Toda la situación es un caos, y la culpa de eso es mayormente de Biden. Para los demócratas que desean limpiar el desastre, éste sería un consejo útil:

En lo concerniente a los inmigrantes y refugiados, nunca, repito, nunca, es buena idea imitar al ex presidente Donald Trump.

¿Los demócratas se inspirarán en Dixiecrat y en el ex gobernador de Alabama George Wallace para formular la política sobre derechos civiles?
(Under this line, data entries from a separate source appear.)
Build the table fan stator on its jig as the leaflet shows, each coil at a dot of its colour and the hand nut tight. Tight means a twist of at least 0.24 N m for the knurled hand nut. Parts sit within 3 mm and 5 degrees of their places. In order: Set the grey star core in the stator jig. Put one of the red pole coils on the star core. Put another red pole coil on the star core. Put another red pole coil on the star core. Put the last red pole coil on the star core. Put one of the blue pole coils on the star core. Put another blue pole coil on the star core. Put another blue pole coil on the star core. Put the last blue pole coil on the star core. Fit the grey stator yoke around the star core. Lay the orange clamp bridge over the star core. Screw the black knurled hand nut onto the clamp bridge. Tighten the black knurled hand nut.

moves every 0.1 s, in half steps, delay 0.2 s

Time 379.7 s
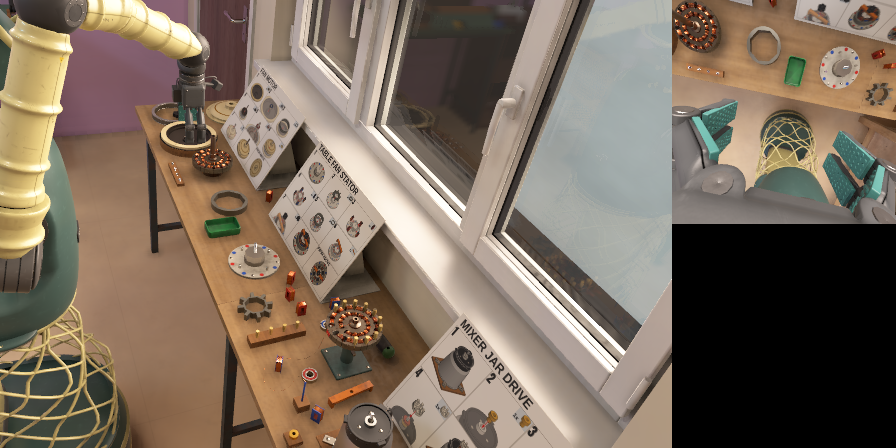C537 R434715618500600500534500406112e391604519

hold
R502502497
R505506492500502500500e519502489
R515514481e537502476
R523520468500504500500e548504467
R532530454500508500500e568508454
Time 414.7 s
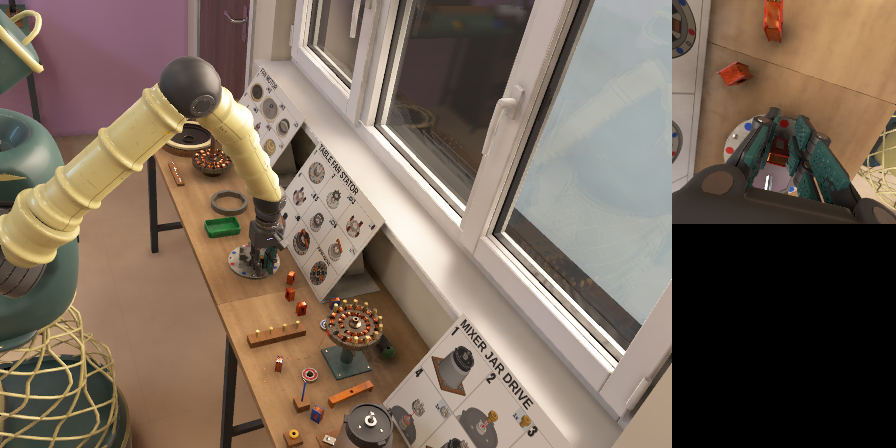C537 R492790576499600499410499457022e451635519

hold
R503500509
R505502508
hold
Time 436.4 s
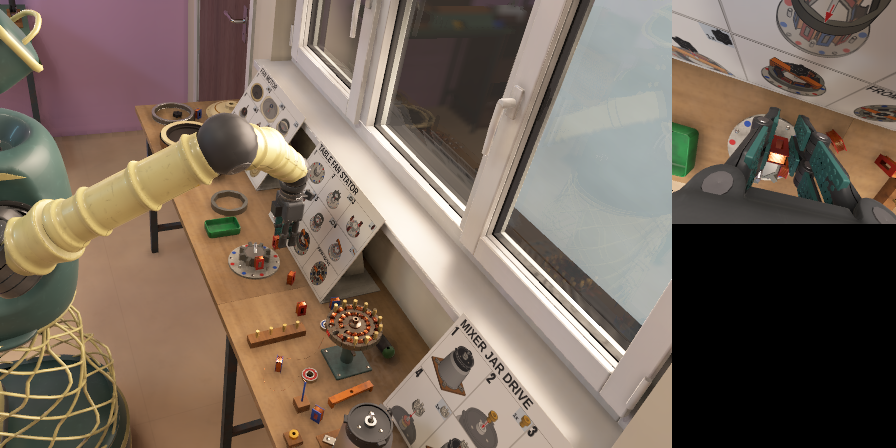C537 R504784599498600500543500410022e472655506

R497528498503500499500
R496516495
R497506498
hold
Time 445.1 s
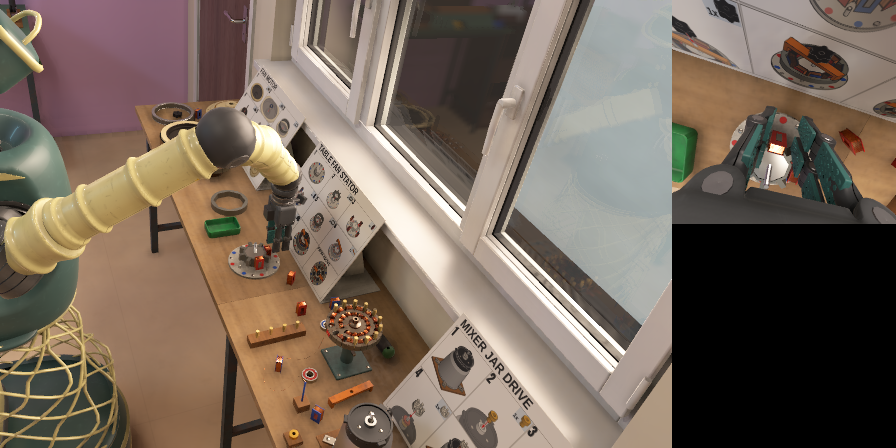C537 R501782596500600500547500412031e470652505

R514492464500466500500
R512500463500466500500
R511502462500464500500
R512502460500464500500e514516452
Aunque la semana pasada, Biden se puso muy Trumpiano cuando, al romper su propia promesa de campaña para incrementar el tope anual de refugiados a 125 mil o más en contraste con la patética cifra de 15 mil que instituyó el presidente número 45, Biden comentó que la cifra de Trump “sigue siendo justificada”.

La reacción fue rápida.

“Esto es totalmente inaceptable. Biden prometió recibir a los inmigrantes y las personas votaron por él en base a esa promesa”, comentó en un tweet la representante Alexandria Ocasio Cortez.   “Mantener las políticas xenofóbicas y racistas de la administración Trump, incluyendo el históricamente bajo tope de refugiados está completamente mal. Cumpla su promesa”.

Eso dejó una marca, en unas cuantas horas, la Casa Blanca mostró indicios de que Biden iba a revertir su postura nuevamente e incrementó el tope de refugiados a un número no especificado que dará a conocer el 15 de mayo.
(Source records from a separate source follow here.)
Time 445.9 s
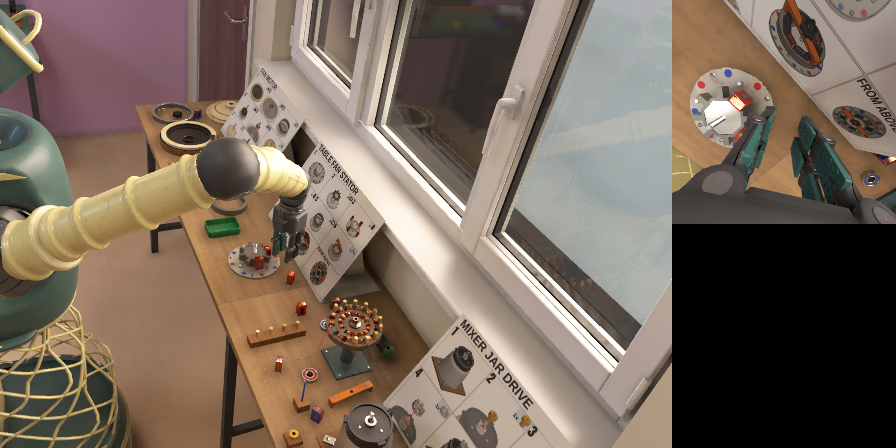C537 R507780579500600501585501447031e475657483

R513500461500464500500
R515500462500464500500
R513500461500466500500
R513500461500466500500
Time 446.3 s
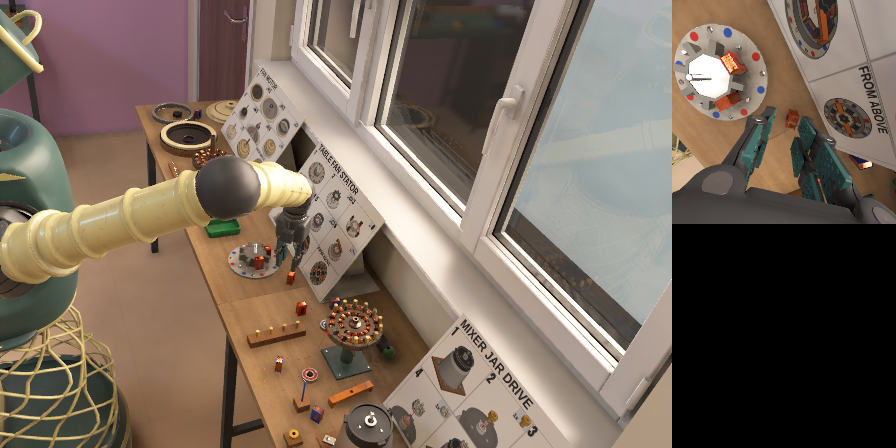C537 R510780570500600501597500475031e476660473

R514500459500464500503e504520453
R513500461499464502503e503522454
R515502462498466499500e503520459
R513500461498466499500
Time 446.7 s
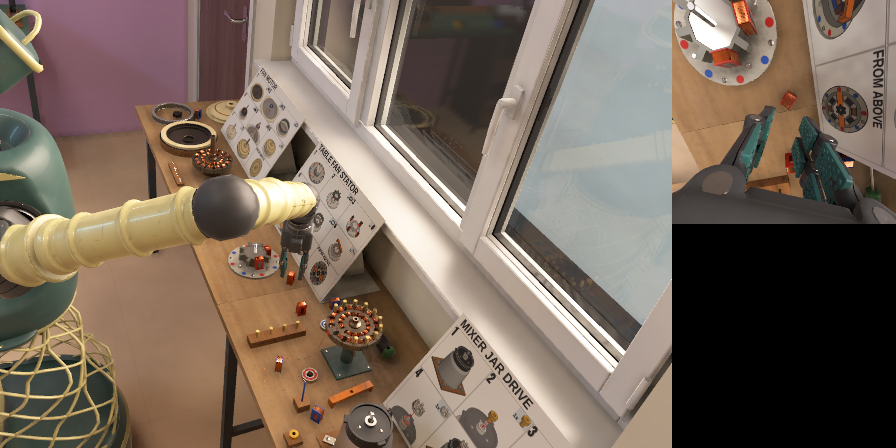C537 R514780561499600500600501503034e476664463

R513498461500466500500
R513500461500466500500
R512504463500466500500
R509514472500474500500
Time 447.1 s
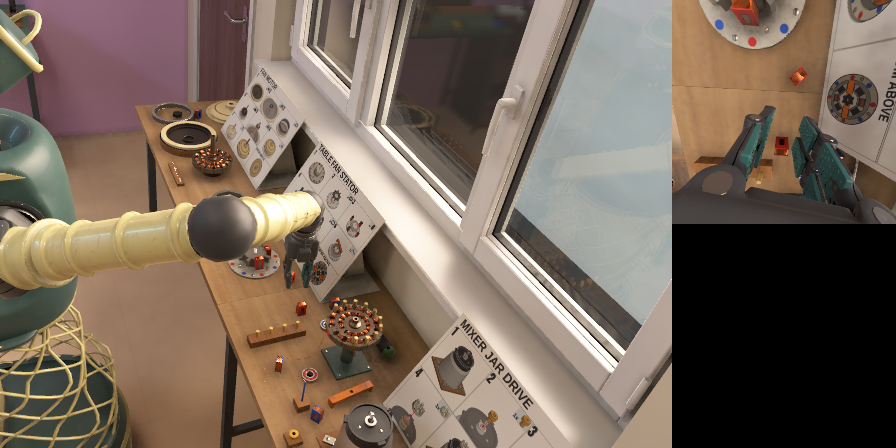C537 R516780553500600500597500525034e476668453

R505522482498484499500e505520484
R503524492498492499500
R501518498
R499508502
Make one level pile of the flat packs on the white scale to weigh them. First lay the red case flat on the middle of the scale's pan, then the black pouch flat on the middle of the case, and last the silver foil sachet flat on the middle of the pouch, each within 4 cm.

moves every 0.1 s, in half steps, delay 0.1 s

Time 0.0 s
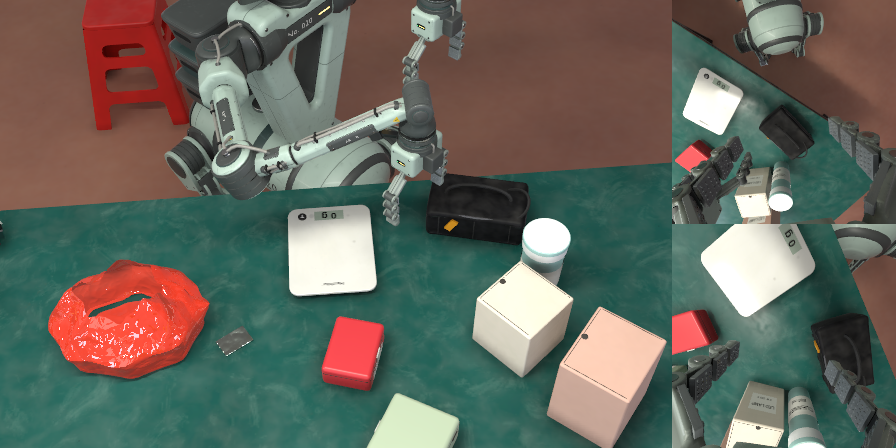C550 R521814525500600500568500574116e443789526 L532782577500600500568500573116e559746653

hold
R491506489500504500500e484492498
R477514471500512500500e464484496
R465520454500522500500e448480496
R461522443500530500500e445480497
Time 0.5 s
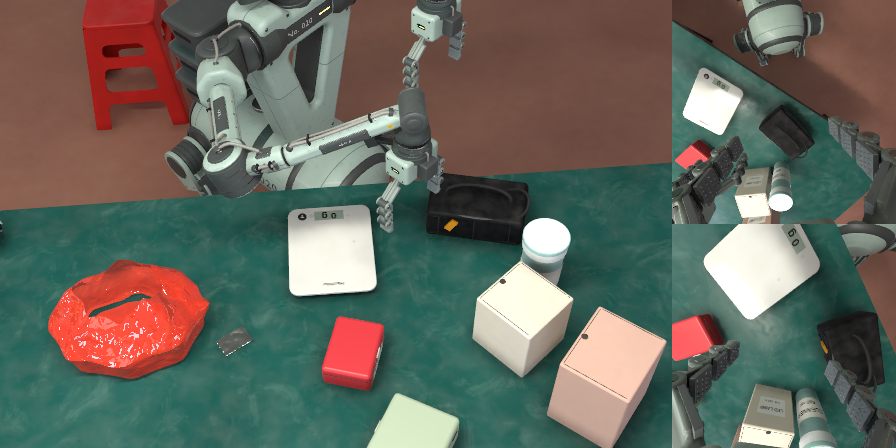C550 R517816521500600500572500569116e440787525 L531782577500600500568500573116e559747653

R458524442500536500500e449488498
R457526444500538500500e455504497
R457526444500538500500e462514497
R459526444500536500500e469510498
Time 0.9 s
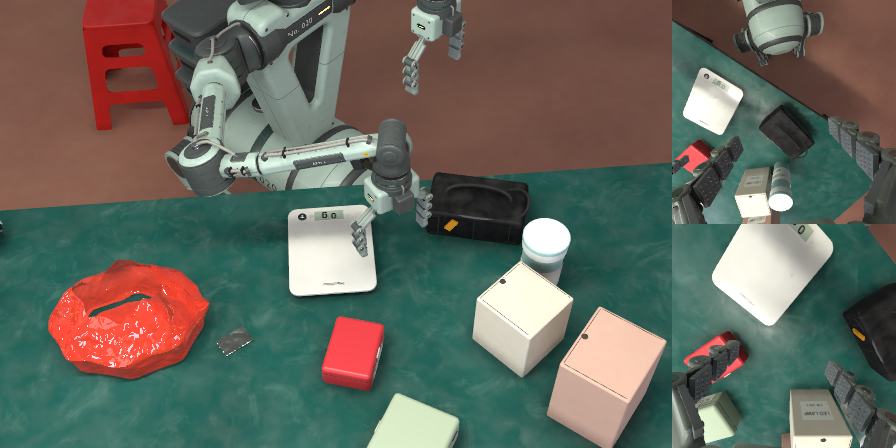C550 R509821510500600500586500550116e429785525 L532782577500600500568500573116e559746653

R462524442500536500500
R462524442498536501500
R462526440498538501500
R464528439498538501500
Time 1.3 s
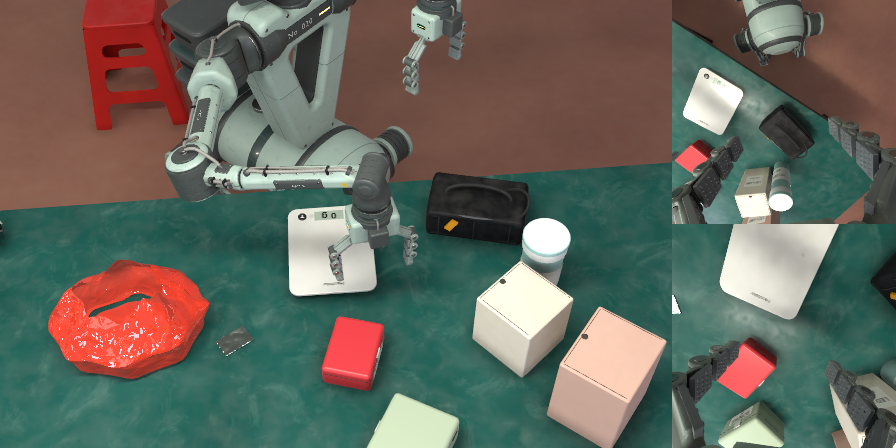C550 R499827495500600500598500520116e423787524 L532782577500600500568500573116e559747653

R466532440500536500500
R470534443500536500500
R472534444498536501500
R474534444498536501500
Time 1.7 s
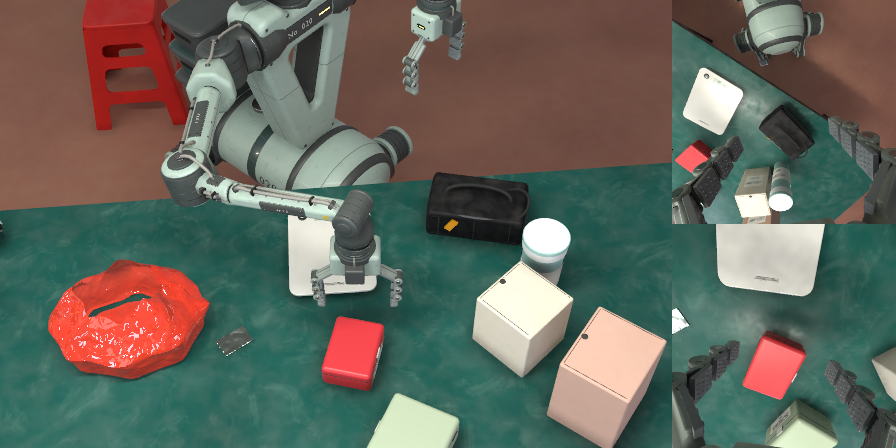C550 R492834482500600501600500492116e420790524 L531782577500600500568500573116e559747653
Es triste que las políticas oficiales de Estados Unidos se decidan en base a quién se está consintiendo y si consideran a los inmigrantes como una amenaza o como los describió recientemente el ex presidente George W. Bush, “un bien definitivo para Estados Unidos”.

Biden cree que puede hablarle a los dos grupos. Pero en realidad, habla con rodeos.
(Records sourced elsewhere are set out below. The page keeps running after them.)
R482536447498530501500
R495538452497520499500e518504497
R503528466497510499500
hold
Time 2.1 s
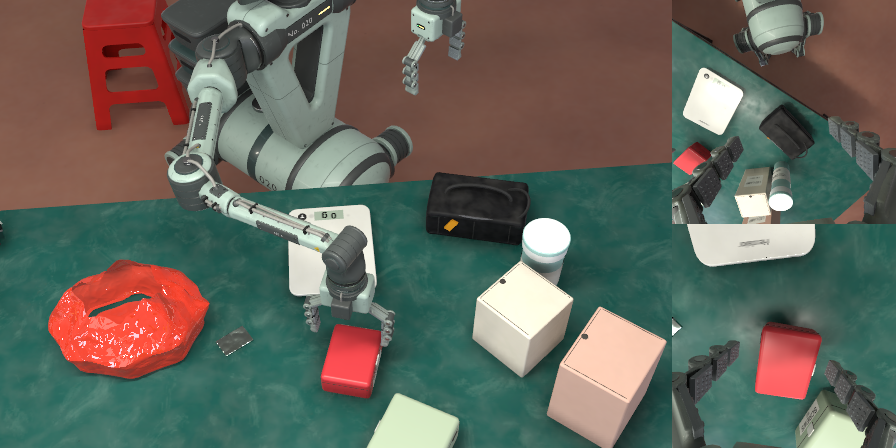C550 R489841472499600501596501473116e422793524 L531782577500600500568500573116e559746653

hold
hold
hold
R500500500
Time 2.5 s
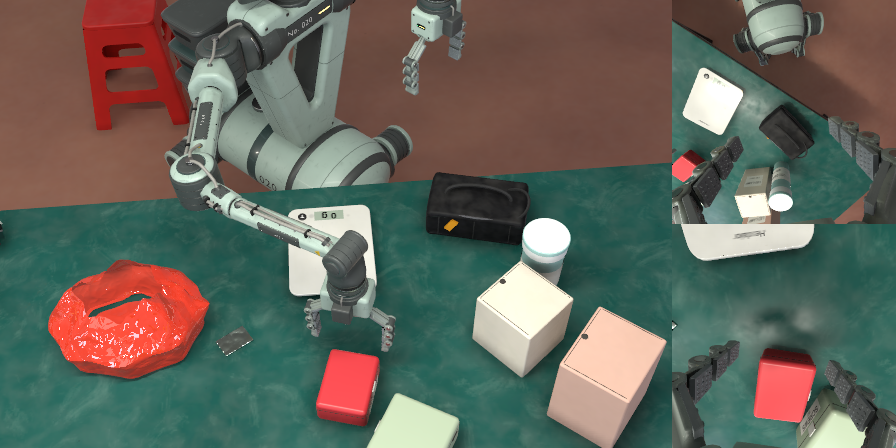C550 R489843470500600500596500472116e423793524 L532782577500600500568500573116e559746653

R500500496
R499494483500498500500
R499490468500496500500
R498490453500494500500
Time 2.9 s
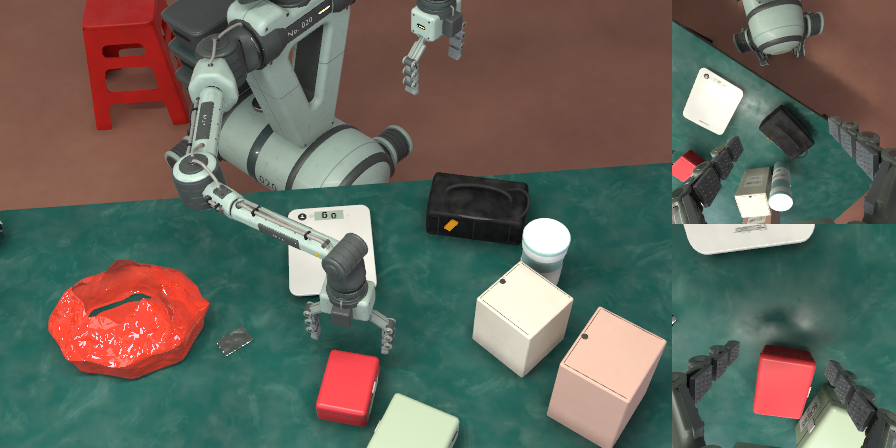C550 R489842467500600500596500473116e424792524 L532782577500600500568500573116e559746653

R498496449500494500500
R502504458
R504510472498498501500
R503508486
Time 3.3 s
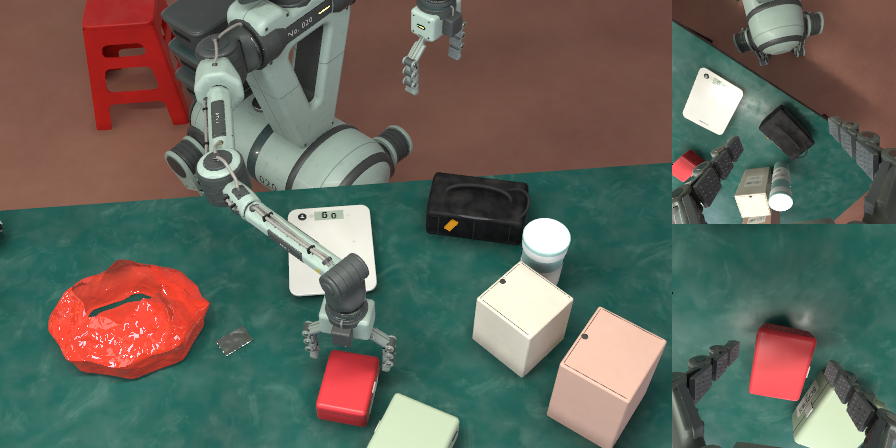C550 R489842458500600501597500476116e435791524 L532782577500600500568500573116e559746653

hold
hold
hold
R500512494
Como nieto de un inmigrante mexicano que llegó aquí durante la Revolución Mexicana, legalmente, justo al igual que muchos de nuestros padres y abuelos, debido a que mayormente uno no podía llegar ilegalmente hasta después de 1924. Estoy de acuerdo con Bush y otros que consideran la inmigración como un bien.

Yo iría más lejos. El hecho es que este país tiene la habilidad para transformarse y aceptar lo que desecha el mundo, lo que la poeta Emma Lazarus describió como “los desdichados rechazados”, y con una varita mágica los convierte en oro.

Esta no es sólo la mejor política de Estados Unidos, sino es todo el punto de vista de Estados Unidos.